The search engine business is a tough one. People are generally pretty bad at knowing how to phrase queries to give them what they want, to say nothing of dealing with spelling mistakes and synonyms and stemming, and you have to do all that work basically instantaneously. The relevance of search results might be the only thing more important than performance in determining if users will stick with your particular product, or make the trivial switch to another one.
So I was pretty surprised to discover how, er, idiosyncratic the search results were on Live Search for what I — perhaps naively — think of as a pretty straightforward query.
When searching for “Firefox”, the user might want to find the home page for the product, or a description of the history of the project, or maybe even a review of the software. Both Yahoo and Google give you some mix of that, with what seem to me to be pretty reasonable orderings of results.

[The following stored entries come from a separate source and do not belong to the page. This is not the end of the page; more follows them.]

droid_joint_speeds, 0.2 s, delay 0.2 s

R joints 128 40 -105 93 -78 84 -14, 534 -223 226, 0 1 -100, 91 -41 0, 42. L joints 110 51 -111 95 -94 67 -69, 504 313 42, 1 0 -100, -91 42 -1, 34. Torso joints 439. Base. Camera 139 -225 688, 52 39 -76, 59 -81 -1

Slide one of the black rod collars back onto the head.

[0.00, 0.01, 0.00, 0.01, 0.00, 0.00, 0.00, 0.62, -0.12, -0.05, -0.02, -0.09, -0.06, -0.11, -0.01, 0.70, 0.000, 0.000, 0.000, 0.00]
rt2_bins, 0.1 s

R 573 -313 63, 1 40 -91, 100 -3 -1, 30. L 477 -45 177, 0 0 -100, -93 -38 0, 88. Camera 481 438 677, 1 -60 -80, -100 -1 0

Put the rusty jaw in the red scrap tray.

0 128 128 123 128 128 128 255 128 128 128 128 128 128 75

The Live Search results are a little more difficult for me to understand, since they have the Silverlight developer FAQ as the first result, then an article about cross-site scripting, then an article about ASP.NET, and then the Wikipedia page about Firefox. You have to go to the 8th entry to get the product’s home page, well below the fold on my machine at least. I’ve saved off the results, in case you disbelieve me, or for some reason can’t reproduce them yourself.
Maybe Live Search users really are a different breed, if that’s what they would be most likely to want when searching for Firefox; a ballsy market-differentiation move by Microsoft, if so.
(Canadians don’t call their judges “Your Honour”, and Americans don’t spell honour that way, so the title of this post is a somewhat impossible reference, but I figure you’ll let that slide.)